Le travail produit dans le cadre de cette chaire bénéficiera des nombreuses collaborations que nous avons déjà avec l’industrie. Et concernant les collaborations à l’intérieur du cluster, nous pourrons accompagner les collègues d’autres disciplines (informaticiens, mathématiciens…) qui s’intéresseraient à la chimie. Réciproquement, nous espérons profiter de leur expertise en informatique et mathématiques. Il y a plein de méthodes qui sont un peu exotiques pour nous, et là, l’expertise des informaticiens et des mathématiciens pourra nous orienter dans une bonne direction… C’est tout l’intérêt de s’impliquer dans une démarche interdisciplinaire.

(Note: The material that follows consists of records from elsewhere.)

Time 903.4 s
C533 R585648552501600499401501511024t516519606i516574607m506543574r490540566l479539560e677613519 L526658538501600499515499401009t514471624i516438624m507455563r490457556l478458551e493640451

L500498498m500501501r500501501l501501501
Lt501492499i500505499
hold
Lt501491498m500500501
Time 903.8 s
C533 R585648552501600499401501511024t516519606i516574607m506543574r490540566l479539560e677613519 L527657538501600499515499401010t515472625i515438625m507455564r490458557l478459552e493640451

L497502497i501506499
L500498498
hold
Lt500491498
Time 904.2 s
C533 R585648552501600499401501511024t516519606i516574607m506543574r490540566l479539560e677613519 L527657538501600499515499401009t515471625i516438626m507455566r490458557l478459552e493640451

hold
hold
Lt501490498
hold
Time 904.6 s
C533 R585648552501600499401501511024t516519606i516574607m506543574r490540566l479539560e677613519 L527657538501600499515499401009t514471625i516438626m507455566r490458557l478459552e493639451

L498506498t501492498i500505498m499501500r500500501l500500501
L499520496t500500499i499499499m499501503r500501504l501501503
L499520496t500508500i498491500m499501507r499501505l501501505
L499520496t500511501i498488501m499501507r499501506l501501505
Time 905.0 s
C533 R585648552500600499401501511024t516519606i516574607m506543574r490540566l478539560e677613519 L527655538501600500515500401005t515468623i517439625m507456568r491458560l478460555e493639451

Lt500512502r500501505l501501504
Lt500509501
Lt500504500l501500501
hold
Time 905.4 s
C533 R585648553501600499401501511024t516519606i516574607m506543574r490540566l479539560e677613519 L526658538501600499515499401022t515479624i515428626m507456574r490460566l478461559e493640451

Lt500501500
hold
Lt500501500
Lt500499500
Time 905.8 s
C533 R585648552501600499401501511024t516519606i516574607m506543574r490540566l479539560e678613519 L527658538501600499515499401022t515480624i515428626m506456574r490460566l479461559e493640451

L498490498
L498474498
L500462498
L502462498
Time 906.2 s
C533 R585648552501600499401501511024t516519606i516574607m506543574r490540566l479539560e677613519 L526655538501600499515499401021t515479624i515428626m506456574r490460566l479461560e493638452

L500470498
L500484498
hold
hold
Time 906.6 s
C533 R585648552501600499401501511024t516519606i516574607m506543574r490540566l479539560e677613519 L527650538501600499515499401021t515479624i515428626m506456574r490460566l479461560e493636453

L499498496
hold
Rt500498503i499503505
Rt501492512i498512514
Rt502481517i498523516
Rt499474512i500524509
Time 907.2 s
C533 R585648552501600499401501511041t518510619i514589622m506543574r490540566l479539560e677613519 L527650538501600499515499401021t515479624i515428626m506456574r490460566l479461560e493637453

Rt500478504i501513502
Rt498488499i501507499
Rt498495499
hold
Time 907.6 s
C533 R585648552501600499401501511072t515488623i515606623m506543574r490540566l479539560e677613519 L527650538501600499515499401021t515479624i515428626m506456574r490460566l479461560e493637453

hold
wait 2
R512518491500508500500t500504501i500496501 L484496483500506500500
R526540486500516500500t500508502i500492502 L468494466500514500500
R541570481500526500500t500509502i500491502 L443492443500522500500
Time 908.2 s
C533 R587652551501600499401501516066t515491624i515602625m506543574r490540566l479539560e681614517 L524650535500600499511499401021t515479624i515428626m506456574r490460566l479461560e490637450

Concernant les impacts, la recherche par définition s’attaque à des problèmes dont la réponse nous est inconnue. Vouloir lister les impacts attendus n’est pas le plus pertinent dans notre démarche. On ne sait jamais ce que nous allons trouver. Parfois, une prédiction erronée permet aux scientifiques de poser la bonne question et de découvrir des choses. Arriver à comprendre la formation de certaines molécules actives, serait une première étape vers la découverte de médicaments. Mais encore, il faudrait qu’elles ne soient pas toxiques et qu’elles puissent être métabolisées par le foie. On peut reprendre cette discussion dans 500 ans, et là, on verra clairement quel a été l’impact, mais c’est toujours une analyse post-mortem. On ne peut pas prédire. Tous ces effets d’annonce autour de l’intelligence artificielle peuvent donner le vertige. Il faut garder à l’esprit que la machine ne peut pas développer des hypothèses au-delà de ce qui est connu. Ce qui nous intéresse dans le cadre de cette chaire ce n’est pas tant l’accès à la technologie, mais surtout la collaboration interdisciplinaire qui peut être mise en place avec les collègues spécialistes d’autres domaines.
Pour aller plus loin :
- La modélisation moléculaire à la découverte des composés bioactifs, Dragos Hovath, 2011
[1] IA Grand Est ENACT est le cluster IA porté par l’Université de Lorraine, en partenariat avec l’Université de Strasbourg, Inria, le CNRS, l’Inserm, le CHRU de Nancy, les Hôpitaux Universitaires de Strasbourg, la Région Grand Est, la Métropole du Grand Nancy, l’Eurométropole de Strasbourg, l’Eurométropole de Metz et une cinquantaine d’entreprises privées. Il est lauréat de l’AMI “IA Cluster” opéré par l’Agence nationale de la recherche pour le compte de l’État, avec le soutien du plan France 2030. Le cluster vise à favoriser les synergies entre les acteurs de l’écosystème IA de la région et sa stratégie se traduit par des actions concrètes sur trois volets : formation, recherche et innovation.